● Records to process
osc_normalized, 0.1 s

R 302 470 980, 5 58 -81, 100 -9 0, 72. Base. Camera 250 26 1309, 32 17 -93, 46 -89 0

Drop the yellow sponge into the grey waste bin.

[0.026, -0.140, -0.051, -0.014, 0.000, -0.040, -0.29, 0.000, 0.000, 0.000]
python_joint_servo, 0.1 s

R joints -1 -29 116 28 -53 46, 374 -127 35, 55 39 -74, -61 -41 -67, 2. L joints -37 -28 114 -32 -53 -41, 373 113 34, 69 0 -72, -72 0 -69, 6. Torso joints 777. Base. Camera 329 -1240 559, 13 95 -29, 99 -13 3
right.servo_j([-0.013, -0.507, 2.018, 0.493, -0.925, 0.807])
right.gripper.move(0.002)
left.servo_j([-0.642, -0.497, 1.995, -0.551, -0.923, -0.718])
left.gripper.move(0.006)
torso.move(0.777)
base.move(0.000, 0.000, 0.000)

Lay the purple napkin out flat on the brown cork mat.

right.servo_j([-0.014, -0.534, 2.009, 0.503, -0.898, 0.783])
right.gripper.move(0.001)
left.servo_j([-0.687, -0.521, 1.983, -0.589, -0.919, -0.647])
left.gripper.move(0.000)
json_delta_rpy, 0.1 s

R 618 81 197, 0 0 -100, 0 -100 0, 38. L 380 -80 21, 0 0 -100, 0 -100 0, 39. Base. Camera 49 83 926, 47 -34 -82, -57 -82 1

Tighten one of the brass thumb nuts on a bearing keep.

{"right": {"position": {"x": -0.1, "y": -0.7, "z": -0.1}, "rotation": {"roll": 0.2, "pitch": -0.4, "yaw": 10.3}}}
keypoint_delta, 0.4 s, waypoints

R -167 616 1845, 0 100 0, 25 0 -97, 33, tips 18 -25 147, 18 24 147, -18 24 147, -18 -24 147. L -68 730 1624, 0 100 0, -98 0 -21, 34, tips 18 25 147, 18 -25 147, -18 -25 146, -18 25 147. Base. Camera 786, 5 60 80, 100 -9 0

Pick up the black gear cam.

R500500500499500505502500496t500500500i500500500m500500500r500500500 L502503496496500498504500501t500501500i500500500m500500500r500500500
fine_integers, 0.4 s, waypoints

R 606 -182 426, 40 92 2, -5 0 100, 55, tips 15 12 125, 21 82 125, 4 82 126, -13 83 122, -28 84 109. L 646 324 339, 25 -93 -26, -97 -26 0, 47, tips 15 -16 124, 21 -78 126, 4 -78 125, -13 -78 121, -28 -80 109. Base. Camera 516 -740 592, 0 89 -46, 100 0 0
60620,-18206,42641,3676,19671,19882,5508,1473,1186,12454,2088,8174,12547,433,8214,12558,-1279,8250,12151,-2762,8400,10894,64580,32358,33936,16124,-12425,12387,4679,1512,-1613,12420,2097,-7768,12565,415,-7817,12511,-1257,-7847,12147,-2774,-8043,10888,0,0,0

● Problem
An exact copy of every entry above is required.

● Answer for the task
osc_normalized, 0.1 s

R 302 470 980, 5 58 -81, 100 -9 0, 72. Base. Camera 250 26 1309, 32 17 -93, 46 -89 0

Drop the yellow sponge into the grey waste bin.

[0.026, -0.140, -0.051, -0.014, 0.000, -0.040, -0.29, 0.000, 0.000, 0.000]
python_joint_servo, 0.1 s

R joints -1 -29 116 28 -53 46, 374 -127 35, 55 39 -74, -61 -41 -67, 2. L joints -37 -28 114 -32 -53 -41, 373 113 34, 69 0 -72, -72 0 -69, 6. Torso joints 777. Base. Camera 329 -1240 559, 13 95 -29, 99 -13 3
right.servo_j([-0.013, -0.507, 2.018, 0.493, -0.925, 0.807])
right.gripper.move(0.002)
left.servo_j([-0.642, -0.497, 1.995, -0.551, -0.923, -0.718])
left.gripper.move(0.006)
torso.move(0.777)
base.move(0.000, 0.000, 0.000)

Lay the purple napkin out flat on the brown cork mat.

right.servo_j([-0.014, -0.534, 2.009, 0.503, -0.898, 0.783])
right.gripper.move(0.001)
left.servo_j([-0.687, -0.521, 1.983, -0.589, -0.919, -0.647])
left.gripper.move(0.000)
json_delta_rpy, 0.1 s

R 618 81 197, 0 0 -100, 0 -100 0, 38. L 380 -80 21, 0 0 -100, 0 -100 0, 39. Base. Camera 49 83 926, 47 -34 -82, -57 -82 1

Tighten one of the brass thumb nuts on a bearing keep.

{"right": {"position": {"x": -0.1, "y": -0.7, "z": -0.1}, "rotation": {"roll": 0.2, "pitch": -0.4, "yaw": 10.3}}}
keypoint_delta, 0.4 s, waypoints

R -167 616 1845, 0 100 0, 25 0 -97, 33, tips 18 -25 147, 18 24 147, -18 24 147, -18 -24 147. L -68 730 1624, 0 100 0, -98 0 -21, 34, tips 18 25 147, 18 -25 147, -18 -25 146, -18 25 147. Base. Camera 786, 5 60 80, 100 -9 0

Pick up the black gear cam.

R500500500499500505502500496t500500500i500500500m500500500r500500500 L502503496496500498504500501t500501500i500500500m500500500r500500500
fine_integers, 0.4 s, waypoints

R 606 -182 426, 40 92 2, -5 0 100, 55, tips 15 12 125, 21 82 125, 4 82 126, -13 83 122, -28 84 109. L 646 324 339, 25 -93 -26, -97 -26 0, 47, tips 15 -16 124, 21 -78 126, 4 -78 125, -13 -78 121, -28 -80 109. Base. Camera 516 -740 592, 0 89 -46, 100 0 0
60620,-18206,42641,3676,19671,19882,5508,1473,1186,12454,2088,8174,12547,433,8214,12558,-1279,8250,12151,-2762,8400,10894,64580,32358,33936,16124,-12425,12387,4679,1512,-1613,12420,2097,-7768,12565,415,-7817,12511,-1257,-7847,12147,-2774,-8043,10888,0,0,0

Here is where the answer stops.